4 minute read
Moving with Kids
Moving can be incredibly stressful. But, when you go from the renting life to buying your first home, there are more stressors than you probably realize. Luckily there are professionals like Emily Tupa—a wife, realtor, and mom—in the Black Hills to help us along the way. Here are her three steps to making the transition easier, especially on your kids.
family photo Legacy
words Jenna Carda
Buying a home is a big step for you, your partner, and your entire family. But, finding a home that fits you and your life will be well worth the time and stress. With a light at the end of the tunnel, your house will be welcoming you home.
Emily has been a realtor with RE/MAX Advantage in Rapid City for the past four years, and in addition to helping others buy and sell their home, she and her husband Tyler have walked through the process (multiple times) as well. In July of last year, six months pregnant with their second daughter, the Tupas solidified the agreements of selling their second home and buying their third. As they negotiated the deals, the clash of storms arose when Emily’s mother passed away.
“So many of my clients are in the same position,” explained Emily with compassion. “It may not be that traumatic, but I tell people, ‘You don’t quit working, quit making dinner, quit fighting with your spouse, or quit helping your kids with homework while you’re doing something as major as buying a home.’ None of that goes away; you’re just suddenly handed this boulder of an extra activity to manage.”
Even in the best of circumstances, large decisions can bring extra stressors— especially for little ones. Emily’s oldest daughter Julia, now five years old, experienced this. Still at a young age where adulthood is a mystery, their knowledge of and ability to recognize and react to change is very present.
Here are a few ways to make the transition to a new home a bit easier for the littles in your household.
take a tour
Children are often visual learners. If you are set on a house, ask your Realtor for a walkthrough with your kids. During this tour, talk through the ideas for your new home and ask for their input on spaces they will frequent, like their bedroom.
“We did a ‘check-in’ on our house with Julia in the final weeks before our move, and asked her questions like, ‘Where should your bed go?’ and ‘What’s something you don’t have now that this new house could have.’ It got her excited to be able to make some of those decisions,” said Emily.
In addition to touring the home itself, take a walk around the neighborhood as a family to explore the new area!
Advice from the Realtor: Be respectful of the seller’s position, too. Selling a house can be just as stressful as buying, and asking to view the property multiple times could make the transaction uneasy.
let them help
To understand the reality of their toys, books, and belongings being packed up, let your little one help. Give them a box and a task while explaining the items will only be put away for a short time.
“We gave Julia a box and we made it into a house where her stuffed animals went,” said Emily. “She patted them all on the head and said, ‘We’ll see you soon’ before we taped it up. I think it made it a little less scary for her as her room was being packed up.”
Advice from the Realtor: If you can, make the investment of hiring a moving company. As a parent, it saves time and frustration. Rather than moving furniture all day then trying to show up for your family that evening, it frees you up for an overall positive experience.
be patient
As every parent knows, there will be questions upon questions during this time of transition. However difficult it may be, take the time to explain and walk your child through this new chapter in your life. One way to make the connection a bit easier to understand for children is accepting your new home like a new member to your family.

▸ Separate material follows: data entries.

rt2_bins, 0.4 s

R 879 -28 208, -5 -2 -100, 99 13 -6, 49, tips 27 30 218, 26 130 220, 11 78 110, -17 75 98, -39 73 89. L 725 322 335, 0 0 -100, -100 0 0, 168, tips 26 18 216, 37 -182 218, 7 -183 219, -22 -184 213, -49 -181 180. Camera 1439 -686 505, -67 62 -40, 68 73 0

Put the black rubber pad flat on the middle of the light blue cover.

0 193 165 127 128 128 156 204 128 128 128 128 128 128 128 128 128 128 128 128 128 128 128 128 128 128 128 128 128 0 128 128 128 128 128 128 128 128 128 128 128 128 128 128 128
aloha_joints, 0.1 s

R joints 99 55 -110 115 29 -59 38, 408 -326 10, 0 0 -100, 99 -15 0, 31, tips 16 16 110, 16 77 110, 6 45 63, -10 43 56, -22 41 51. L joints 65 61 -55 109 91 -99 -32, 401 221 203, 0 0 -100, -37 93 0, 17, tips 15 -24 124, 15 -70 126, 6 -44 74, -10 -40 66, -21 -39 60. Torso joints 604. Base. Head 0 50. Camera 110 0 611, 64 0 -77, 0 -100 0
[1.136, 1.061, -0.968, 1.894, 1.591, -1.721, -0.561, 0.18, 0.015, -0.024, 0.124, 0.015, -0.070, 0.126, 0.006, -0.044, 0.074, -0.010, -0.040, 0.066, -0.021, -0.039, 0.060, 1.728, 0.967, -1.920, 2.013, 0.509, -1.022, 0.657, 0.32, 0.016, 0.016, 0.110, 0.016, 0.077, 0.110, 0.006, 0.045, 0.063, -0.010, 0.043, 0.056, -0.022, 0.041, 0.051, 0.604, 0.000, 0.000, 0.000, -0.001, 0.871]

“A new home is like a new family member entering the picture; you will have to figure out what quirks this home has that you will have to adapt into your family dynamics,” said Emily.
For example, the Tupa’s new home is at the top of a hill where the wind is much stronger than their past home. With louder storms came more sleepless nights when little Julia became frightened. But being patient with the characteristics of a new “family member” and explaining them to their daughter has helped.

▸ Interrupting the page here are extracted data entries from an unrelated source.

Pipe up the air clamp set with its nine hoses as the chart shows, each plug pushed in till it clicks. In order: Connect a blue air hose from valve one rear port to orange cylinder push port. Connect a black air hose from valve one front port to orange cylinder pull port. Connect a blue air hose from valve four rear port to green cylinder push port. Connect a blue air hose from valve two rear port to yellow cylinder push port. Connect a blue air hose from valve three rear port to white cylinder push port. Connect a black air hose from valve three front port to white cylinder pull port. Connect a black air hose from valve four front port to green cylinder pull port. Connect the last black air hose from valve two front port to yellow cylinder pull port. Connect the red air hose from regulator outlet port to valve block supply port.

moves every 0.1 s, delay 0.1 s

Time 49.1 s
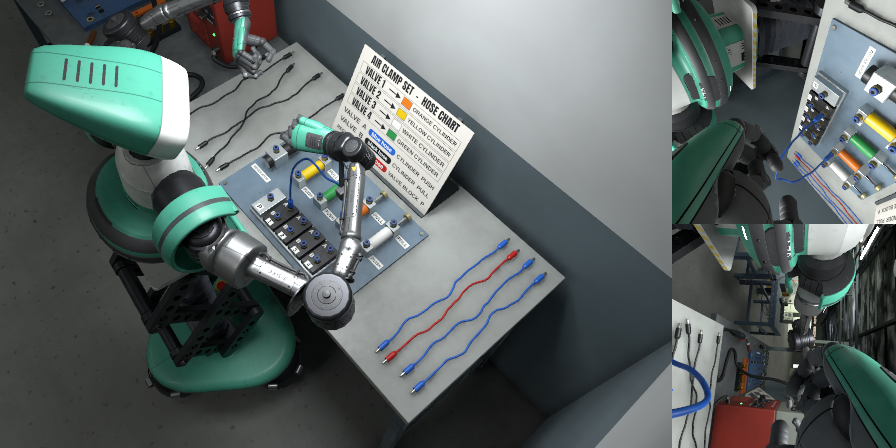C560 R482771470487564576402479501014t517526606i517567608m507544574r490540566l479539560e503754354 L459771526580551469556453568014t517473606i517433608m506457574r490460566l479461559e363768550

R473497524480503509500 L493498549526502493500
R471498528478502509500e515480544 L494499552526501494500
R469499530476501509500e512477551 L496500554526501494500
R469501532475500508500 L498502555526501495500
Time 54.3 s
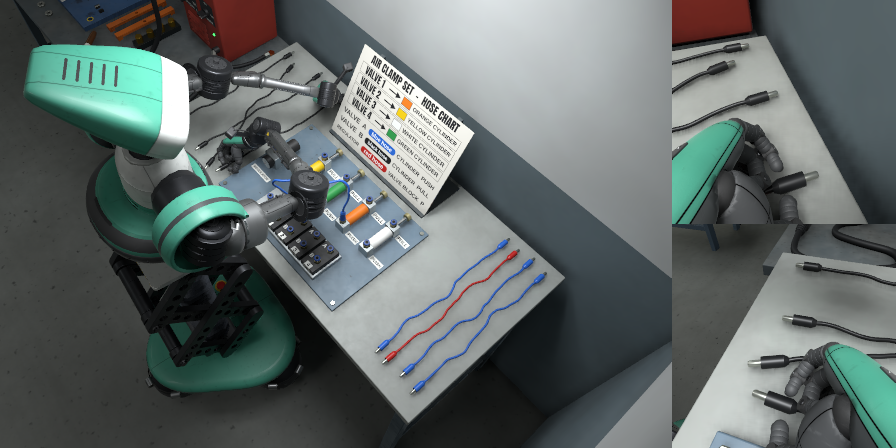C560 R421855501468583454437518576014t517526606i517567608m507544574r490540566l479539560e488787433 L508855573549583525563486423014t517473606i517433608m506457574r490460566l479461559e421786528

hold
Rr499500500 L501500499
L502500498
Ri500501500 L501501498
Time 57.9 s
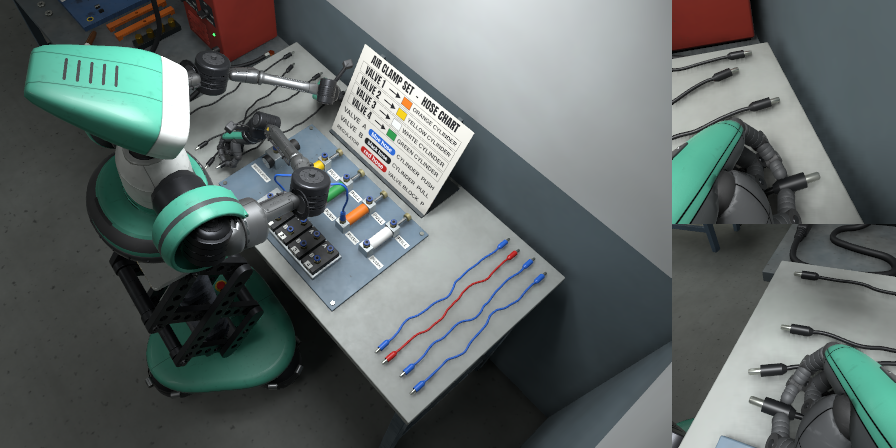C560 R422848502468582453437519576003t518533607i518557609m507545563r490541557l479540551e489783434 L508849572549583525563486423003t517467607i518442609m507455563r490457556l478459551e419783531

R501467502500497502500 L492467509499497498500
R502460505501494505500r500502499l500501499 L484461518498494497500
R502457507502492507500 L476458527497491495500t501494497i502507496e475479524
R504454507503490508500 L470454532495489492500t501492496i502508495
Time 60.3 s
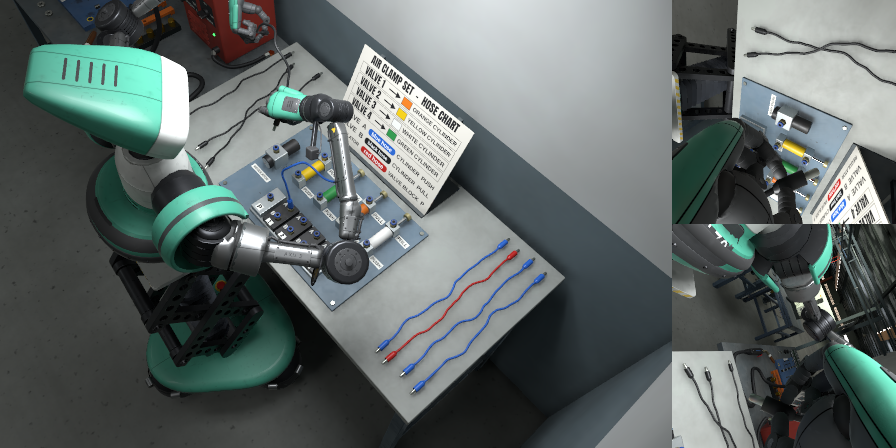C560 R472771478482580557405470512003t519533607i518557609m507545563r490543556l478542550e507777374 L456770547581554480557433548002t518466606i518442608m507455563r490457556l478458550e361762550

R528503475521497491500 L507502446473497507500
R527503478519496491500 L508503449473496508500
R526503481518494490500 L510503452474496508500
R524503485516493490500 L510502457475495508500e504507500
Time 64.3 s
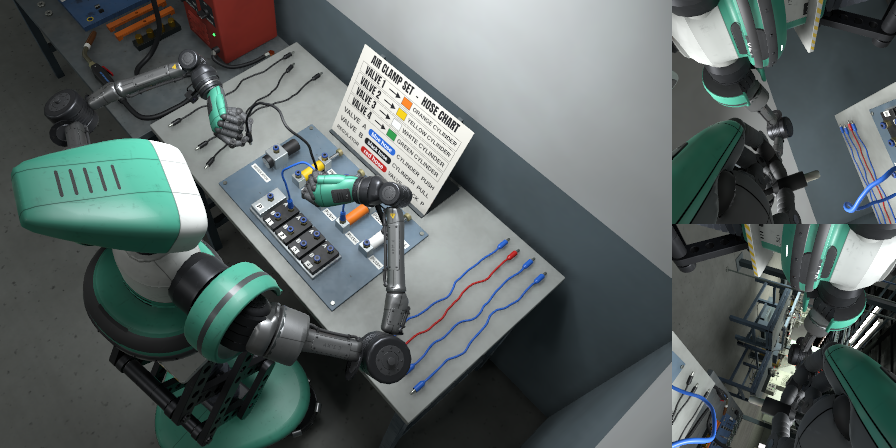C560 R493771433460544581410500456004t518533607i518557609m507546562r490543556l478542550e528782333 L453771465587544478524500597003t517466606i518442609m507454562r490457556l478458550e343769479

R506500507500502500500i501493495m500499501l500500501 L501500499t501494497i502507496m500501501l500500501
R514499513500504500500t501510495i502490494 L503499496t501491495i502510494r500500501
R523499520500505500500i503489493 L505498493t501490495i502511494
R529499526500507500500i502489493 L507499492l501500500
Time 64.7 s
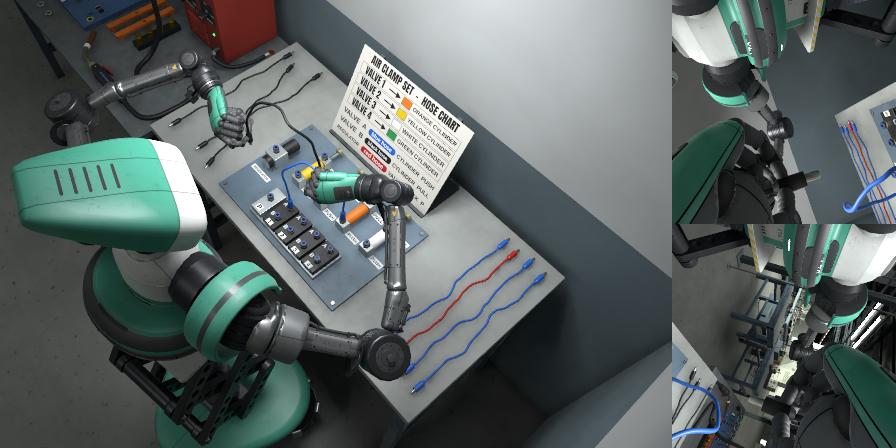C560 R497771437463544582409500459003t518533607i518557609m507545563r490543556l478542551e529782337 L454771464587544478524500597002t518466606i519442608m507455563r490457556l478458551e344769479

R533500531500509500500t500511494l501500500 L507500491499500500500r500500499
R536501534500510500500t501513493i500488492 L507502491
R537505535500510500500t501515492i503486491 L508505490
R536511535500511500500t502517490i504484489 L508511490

Advice from the Realtor: It may be frustrating when a seller will not budge on their price, but changing your perspective of the home to a piece of that family will help you picture what is happening in their situation. People take great pride in their homes and what they’ve done to them. Selling a home is like walking up to a family member and assigning a worth to them. Sometimes, it can be very off-putting. Be patient as you go through the negotiation process.